As variáveis linguísticas e não linguísticas não agem isoladamente, operando na
inibição ou no favorecimento do emprego de variantes semanticamente equivalentes,
admitindo-se que existam pelo menos o padrão popular e o culto.
As mudanças que ocorrem na sociedade são refletidas na língua. É importante
ressaltar que as línguas não são sistemas perfeitos, acabados. A língua está sempre
sendo renovada, mas nem toda inovação é realmente incorporada e difundida pelos
falantes. A língua é heterogênea, é um sistema vivo (CHAGAS, 2004). No entanto, as
escolas tentam ensinar o que os livros defendem como certo e, muitas vezes, se
esquecem de que o falante tem a sua própria característica enquanto pessoa, ele
aprendeu a falar em sua comunidade e em sua família, por isso traz com ele aquela
forma de se expressar que sempre usou em seu meio e sempre foi entendido através
dela. Isso pode ser exemplificado no trecho, quando questionado pela professora se
havia trazido os exercícios prontos, ao que Rodrigo respondeu: “Eu truce, mas o di onti
eu num consegui...” (JOSÉ, 2007, p. 08).

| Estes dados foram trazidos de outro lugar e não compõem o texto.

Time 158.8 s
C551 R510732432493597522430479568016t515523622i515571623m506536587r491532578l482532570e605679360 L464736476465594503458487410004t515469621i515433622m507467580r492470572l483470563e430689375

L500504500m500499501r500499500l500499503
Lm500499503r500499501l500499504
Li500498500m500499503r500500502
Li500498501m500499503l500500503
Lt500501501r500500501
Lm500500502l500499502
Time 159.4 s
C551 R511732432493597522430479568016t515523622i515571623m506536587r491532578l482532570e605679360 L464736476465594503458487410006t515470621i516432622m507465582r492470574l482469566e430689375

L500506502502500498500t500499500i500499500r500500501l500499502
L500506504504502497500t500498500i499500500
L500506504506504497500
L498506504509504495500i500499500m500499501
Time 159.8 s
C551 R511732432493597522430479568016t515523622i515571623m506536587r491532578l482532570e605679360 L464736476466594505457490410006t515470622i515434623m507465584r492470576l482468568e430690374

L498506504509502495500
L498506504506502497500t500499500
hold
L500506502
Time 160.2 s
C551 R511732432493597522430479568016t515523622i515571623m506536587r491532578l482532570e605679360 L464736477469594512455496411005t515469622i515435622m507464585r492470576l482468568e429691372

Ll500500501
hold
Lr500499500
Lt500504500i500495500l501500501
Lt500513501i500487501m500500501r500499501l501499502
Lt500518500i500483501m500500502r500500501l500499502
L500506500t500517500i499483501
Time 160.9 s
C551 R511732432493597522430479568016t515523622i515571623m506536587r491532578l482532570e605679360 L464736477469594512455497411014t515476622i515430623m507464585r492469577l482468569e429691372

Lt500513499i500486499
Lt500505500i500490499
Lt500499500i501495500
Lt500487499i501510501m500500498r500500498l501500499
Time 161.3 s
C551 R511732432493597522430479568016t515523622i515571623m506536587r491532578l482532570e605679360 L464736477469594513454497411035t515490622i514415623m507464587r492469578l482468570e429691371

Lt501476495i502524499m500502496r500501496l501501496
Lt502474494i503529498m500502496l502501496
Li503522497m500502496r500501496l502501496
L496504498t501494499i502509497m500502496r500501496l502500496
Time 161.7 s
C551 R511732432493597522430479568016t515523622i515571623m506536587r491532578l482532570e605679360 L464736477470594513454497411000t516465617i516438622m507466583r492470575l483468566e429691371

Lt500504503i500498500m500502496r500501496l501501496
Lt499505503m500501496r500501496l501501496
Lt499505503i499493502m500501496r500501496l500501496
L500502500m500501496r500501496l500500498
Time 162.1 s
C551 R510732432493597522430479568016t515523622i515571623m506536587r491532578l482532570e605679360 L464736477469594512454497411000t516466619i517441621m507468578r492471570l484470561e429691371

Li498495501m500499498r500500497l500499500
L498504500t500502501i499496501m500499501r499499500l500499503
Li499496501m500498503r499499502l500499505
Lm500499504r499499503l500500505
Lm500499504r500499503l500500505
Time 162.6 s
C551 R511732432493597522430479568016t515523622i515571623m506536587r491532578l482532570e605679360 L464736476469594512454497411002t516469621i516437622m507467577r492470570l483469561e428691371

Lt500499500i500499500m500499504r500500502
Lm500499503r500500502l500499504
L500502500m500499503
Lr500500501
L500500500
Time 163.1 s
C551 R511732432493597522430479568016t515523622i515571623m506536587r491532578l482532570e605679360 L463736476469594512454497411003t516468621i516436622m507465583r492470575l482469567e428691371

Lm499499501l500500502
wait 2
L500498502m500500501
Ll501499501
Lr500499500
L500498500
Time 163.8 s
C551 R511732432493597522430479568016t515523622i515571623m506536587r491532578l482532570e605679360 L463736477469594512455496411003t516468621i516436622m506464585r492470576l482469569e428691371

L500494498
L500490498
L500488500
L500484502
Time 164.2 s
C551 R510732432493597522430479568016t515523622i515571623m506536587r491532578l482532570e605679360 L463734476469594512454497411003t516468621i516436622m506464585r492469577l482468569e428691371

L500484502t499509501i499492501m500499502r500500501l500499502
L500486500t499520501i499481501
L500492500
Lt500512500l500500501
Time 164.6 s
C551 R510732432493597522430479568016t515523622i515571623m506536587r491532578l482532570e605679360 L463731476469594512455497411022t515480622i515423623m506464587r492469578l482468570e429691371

Imediatamente, após a cobrança, foi corrigido
de forma abrupta e preconceituosa por dona Marisa, não o deixando concluir a frase, a
qual gritou mandando-o repetir a frase segundo preconiza a norma culta: “Repita: eu
trouxe, mas o de ontem não consegui” (JOSÉ, 2007, p. 08). O aluno, atemorizado,
repetiu gaguejando e também sofrendo bullying dos colegas, que riam.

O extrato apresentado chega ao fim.